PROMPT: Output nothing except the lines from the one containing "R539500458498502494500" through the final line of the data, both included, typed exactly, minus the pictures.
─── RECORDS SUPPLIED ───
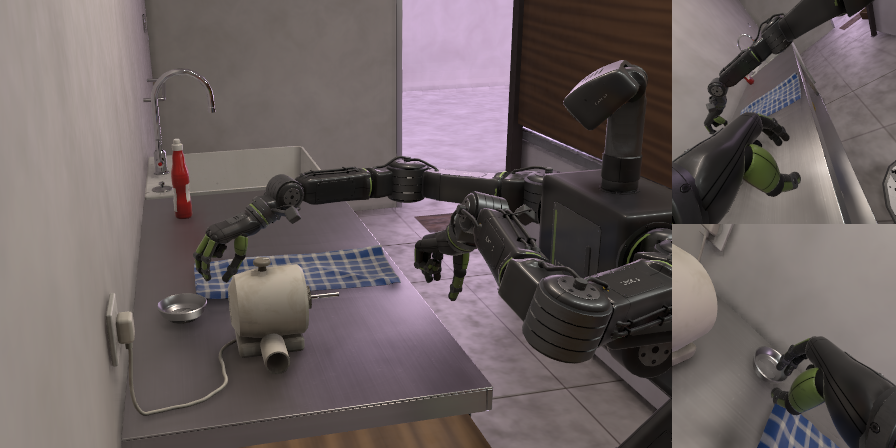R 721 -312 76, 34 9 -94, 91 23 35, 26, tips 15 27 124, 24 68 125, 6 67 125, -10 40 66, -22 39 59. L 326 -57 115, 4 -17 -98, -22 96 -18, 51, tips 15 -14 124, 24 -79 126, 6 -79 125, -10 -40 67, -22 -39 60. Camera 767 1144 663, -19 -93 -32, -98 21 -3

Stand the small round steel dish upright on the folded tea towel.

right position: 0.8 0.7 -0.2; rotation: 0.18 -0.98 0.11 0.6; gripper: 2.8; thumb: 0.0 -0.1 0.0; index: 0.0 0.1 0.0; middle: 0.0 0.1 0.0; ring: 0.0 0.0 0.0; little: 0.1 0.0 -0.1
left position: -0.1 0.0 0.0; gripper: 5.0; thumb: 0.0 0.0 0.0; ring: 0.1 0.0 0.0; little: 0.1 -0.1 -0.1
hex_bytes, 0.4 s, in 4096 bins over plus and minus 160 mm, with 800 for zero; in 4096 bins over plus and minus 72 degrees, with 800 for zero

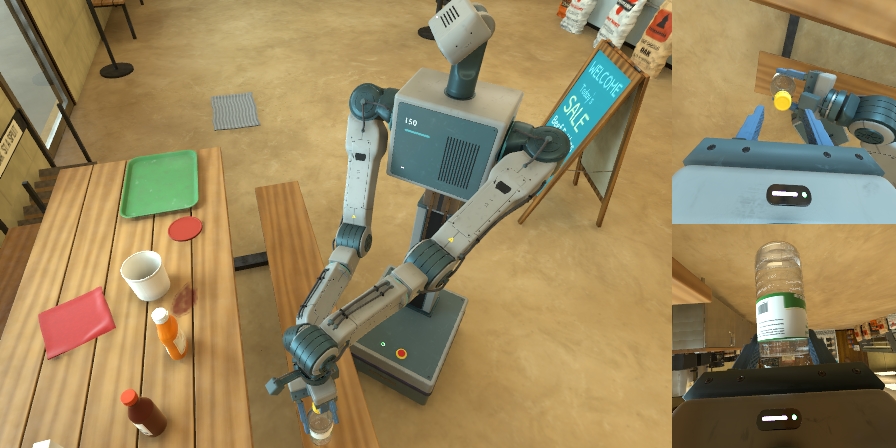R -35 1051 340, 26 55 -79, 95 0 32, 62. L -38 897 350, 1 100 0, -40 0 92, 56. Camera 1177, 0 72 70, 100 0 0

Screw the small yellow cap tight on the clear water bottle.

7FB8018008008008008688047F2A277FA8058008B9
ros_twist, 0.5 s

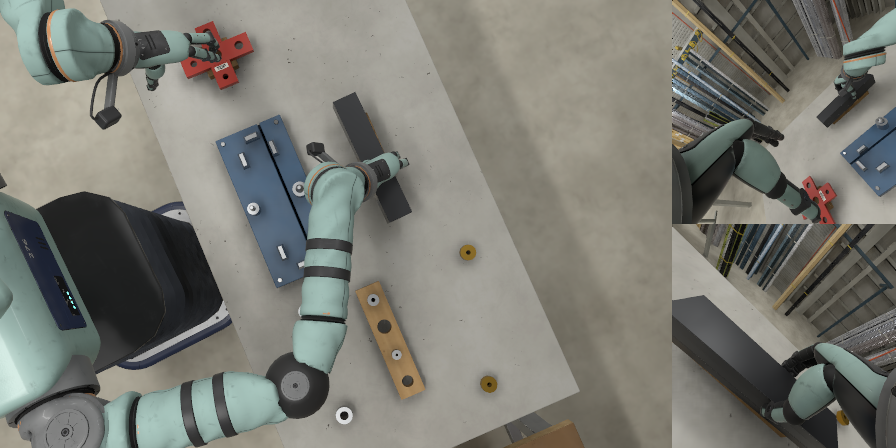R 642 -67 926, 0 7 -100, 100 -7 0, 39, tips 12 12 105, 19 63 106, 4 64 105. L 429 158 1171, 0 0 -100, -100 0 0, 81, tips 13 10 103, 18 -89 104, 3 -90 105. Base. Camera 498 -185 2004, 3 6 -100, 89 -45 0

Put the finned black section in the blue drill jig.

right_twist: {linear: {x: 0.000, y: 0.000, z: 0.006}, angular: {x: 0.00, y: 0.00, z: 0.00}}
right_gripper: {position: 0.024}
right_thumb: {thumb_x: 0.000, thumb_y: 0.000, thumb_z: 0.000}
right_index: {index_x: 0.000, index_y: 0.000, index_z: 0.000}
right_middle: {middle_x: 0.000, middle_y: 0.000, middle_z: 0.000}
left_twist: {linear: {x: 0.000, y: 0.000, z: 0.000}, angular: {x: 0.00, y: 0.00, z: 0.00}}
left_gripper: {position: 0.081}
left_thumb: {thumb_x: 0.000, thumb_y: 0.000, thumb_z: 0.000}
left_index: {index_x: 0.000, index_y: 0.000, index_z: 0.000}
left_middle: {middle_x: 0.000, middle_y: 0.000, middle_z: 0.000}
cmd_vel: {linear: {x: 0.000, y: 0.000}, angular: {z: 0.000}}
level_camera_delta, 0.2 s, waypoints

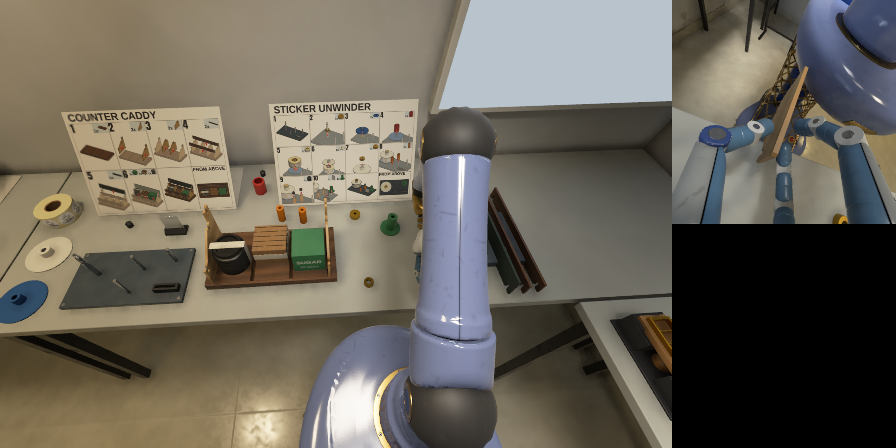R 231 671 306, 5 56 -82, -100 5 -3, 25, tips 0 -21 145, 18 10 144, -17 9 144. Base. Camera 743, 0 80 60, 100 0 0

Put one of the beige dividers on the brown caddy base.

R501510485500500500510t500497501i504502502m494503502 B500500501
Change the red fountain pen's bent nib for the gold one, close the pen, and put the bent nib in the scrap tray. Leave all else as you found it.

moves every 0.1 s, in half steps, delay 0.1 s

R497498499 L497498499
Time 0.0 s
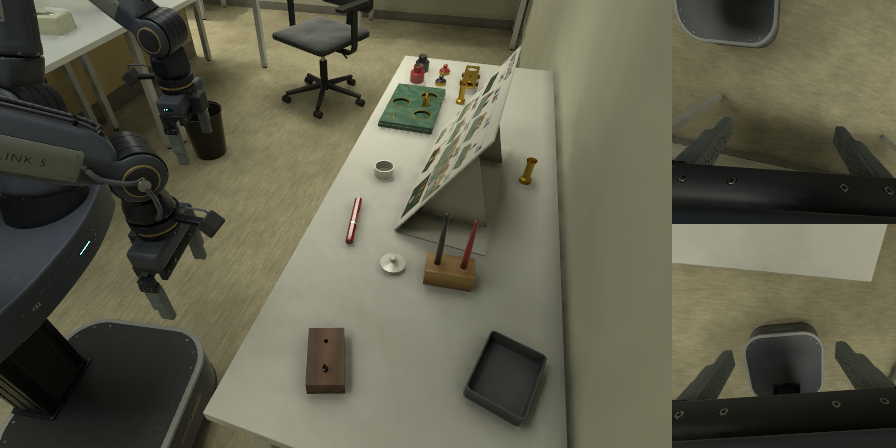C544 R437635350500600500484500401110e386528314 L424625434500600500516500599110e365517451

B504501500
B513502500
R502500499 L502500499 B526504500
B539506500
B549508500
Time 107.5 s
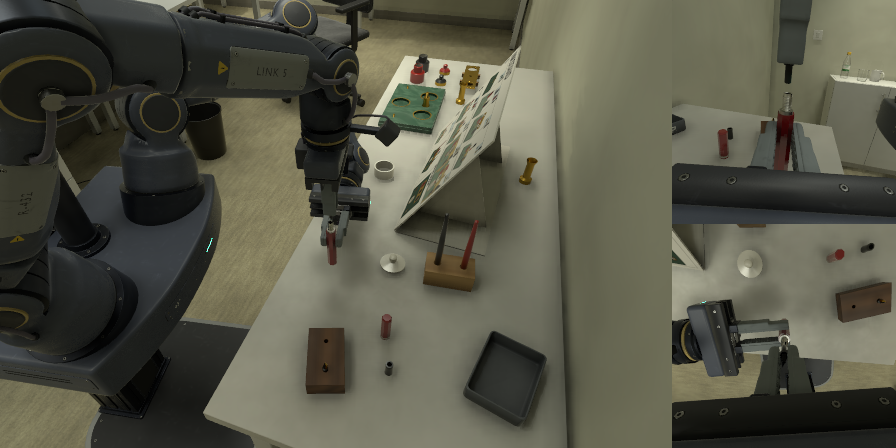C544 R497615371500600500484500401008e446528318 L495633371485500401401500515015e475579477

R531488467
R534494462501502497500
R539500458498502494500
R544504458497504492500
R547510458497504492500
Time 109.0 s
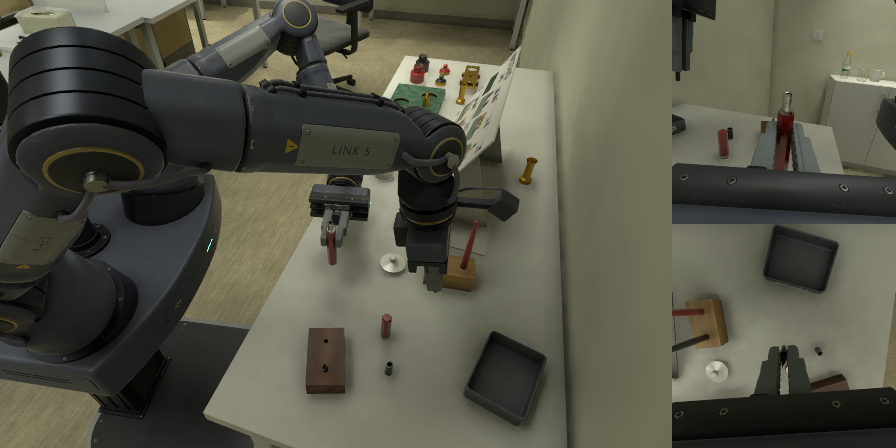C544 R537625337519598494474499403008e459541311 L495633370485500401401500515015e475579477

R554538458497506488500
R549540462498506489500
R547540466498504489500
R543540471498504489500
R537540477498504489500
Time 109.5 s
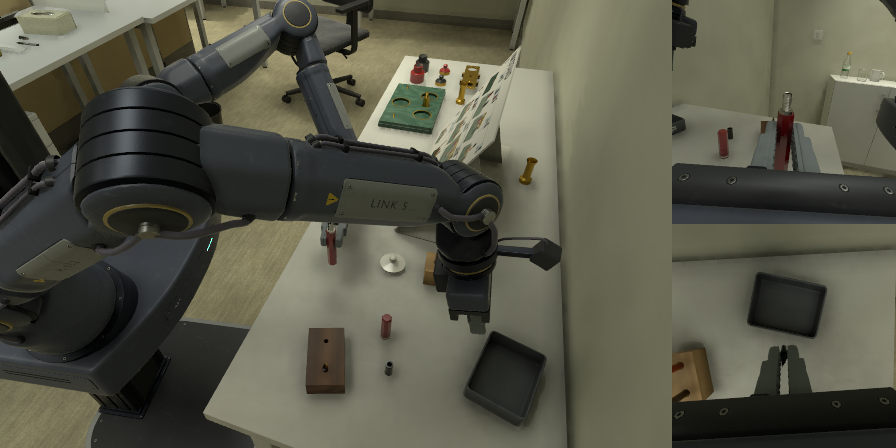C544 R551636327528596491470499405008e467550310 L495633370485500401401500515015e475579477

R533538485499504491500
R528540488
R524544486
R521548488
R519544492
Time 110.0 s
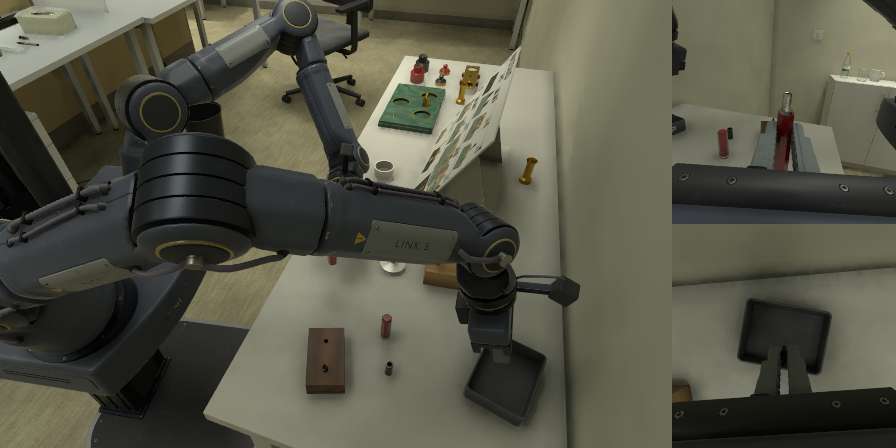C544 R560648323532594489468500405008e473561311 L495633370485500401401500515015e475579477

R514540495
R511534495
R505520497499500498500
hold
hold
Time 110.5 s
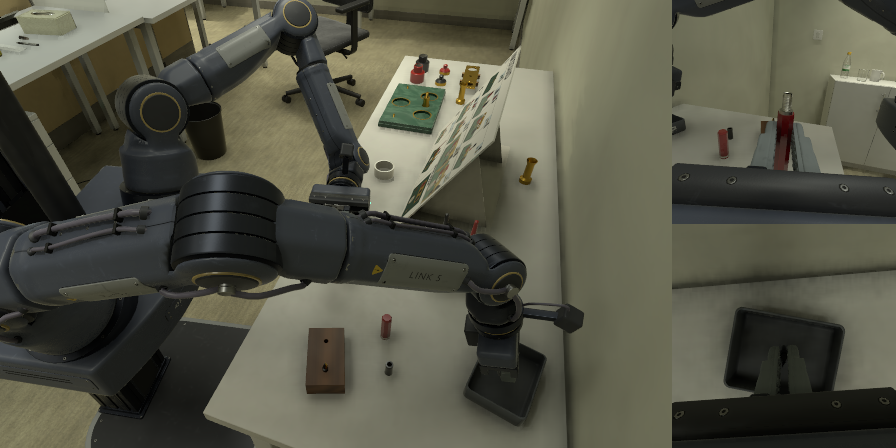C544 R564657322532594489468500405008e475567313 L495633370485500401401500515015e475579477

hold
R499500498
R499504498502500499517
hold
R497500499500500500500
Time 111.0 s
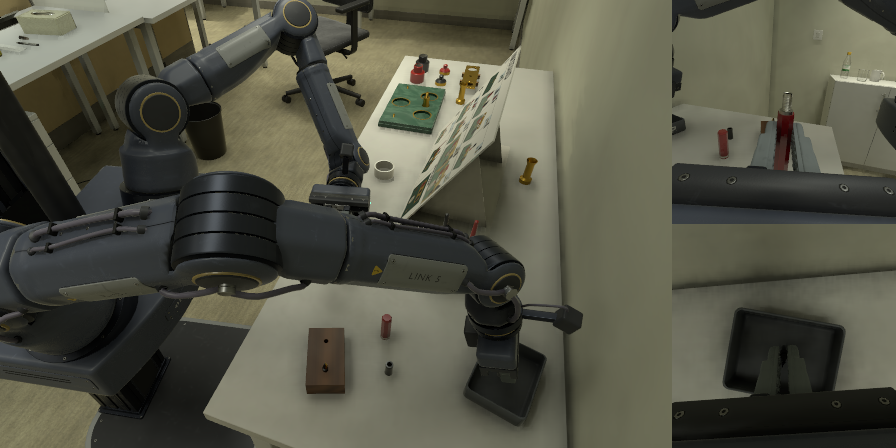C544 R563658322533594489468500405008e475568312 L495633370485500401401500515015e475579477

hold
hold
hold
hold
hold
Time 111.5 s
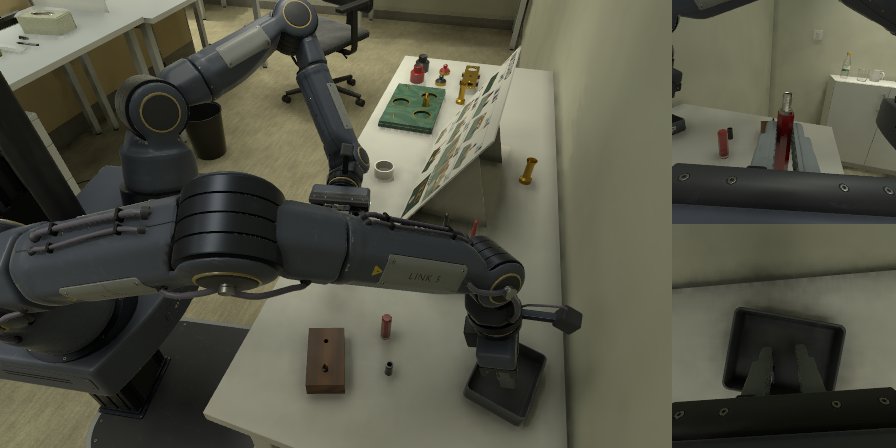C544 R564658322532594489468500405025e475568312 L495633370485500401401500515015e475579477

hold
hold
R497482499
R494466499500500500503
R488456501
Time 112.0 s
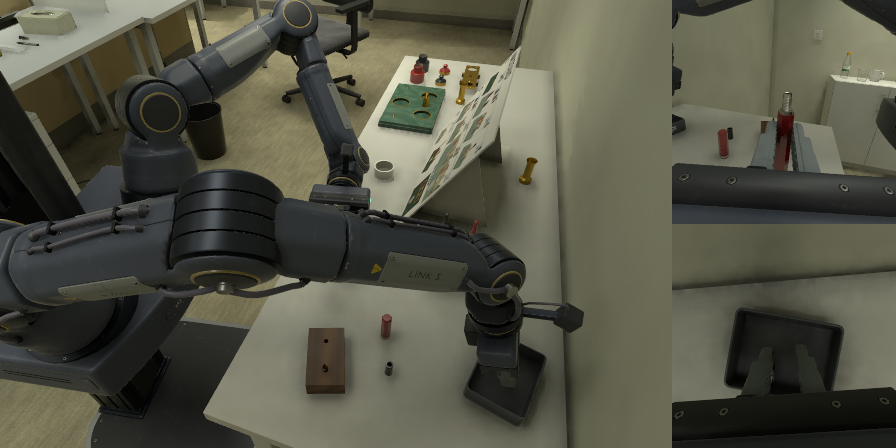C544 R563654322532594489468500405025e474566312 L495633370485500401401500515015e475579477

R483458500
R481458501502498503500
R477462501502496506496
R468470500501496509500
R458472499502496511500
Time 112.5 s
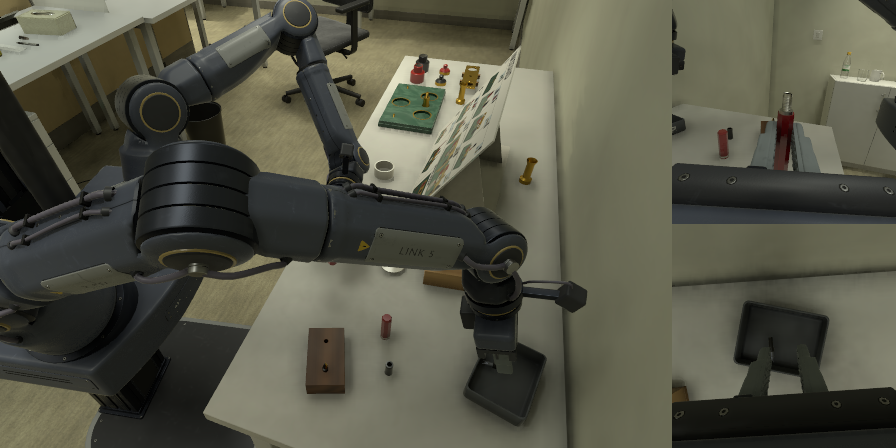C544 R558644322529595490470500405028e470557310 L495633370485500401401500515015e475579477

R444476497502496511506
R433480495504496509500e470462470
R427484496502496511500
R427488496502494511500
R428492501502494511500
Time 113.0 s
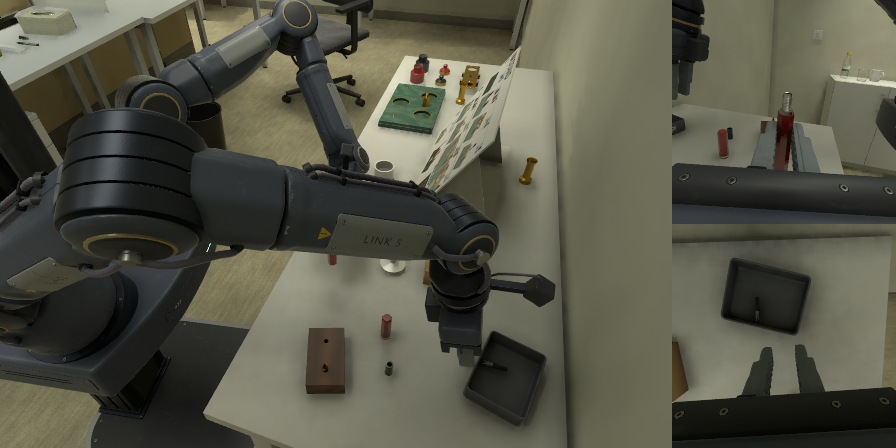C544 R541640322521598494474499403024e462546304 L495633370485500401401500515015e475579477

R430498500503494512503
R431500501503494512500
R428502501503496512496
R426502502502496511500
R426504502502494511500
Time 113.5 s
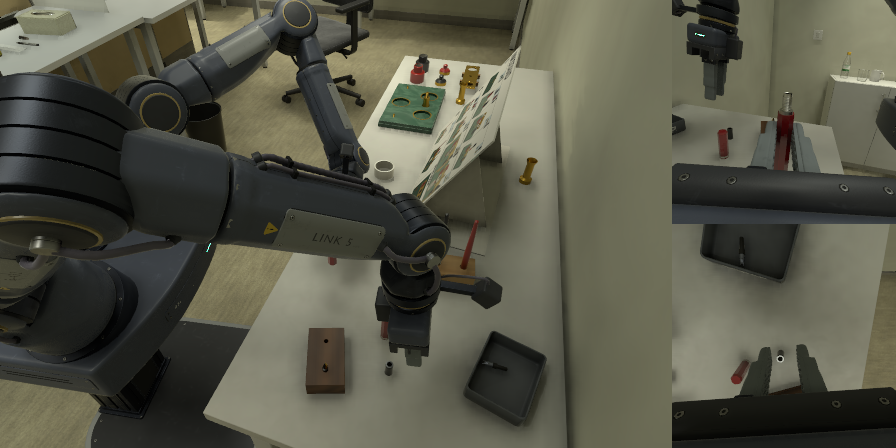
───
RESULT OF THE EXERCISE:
R539500458498502494500
R544504458497504492500
R547510458497504492500
Time 109.0 s
C544 R537625337519598494474499403008e459541311 L495633370485500401401500515015e475579477

R554538458497506488500
R549540462498506489500
R547540466498504489500
R543540471498504489500
R537540477498504489500
Time 109.5 s
C544 R551636327528596491470499405008e467550310 L495633370485500401401500515015e475579477

R533538485499504491500
R528540488
R524544486
R521548488
R519544492
Time 110.0 s
C544 R560648323532594489468500405008e473561311 L495633370485500401401500515015e475579477

R514540495
R511534495
R505520497499500498500
hold
hold
Time 110.5 s
C544 R564657322532594489468500405008e475567313 L495633370485500401401500515015e475579477

hold
R499500498
R499504498502500499517
hold
R497500499500500500500
Time 111.0 s
C544 R563658322533594489468500405008e475568312 L495633370485500401401500515015e475579477

hold
hold
hold
hold
hold
Time 111.5 s
C544 R564658322532594489468500405025e475568312 L495633370485500401401500515015e475579477

hold
hold
R497482499
R494466499500500500503
R488456501
Time 112.0 s
C544 R563654322532594489468500405025e474566312 L495633370485500401401500515015e475579477

R483458500
R481458501502498503500
R477462501502496506496
R468470500501496509500
R458472499502496511500
Time 112.5 s
C544 R558644322529595490470500405028e470557310 L495633370485500401401500515015e475579477

R444476497502496511506
R433480495504496509500e470462470
R427484496502496511500
R427488496502494511500
R428492501502494511500
Time 113.0 s
C544 R541640322521598494474499403024e462546304 L495633370485500401401500515015e475579477

R430498500503494512503
R431500501503494512500
R428502501503496512496
R426502502502496511500
R426504502502494511500
Time 113.5 s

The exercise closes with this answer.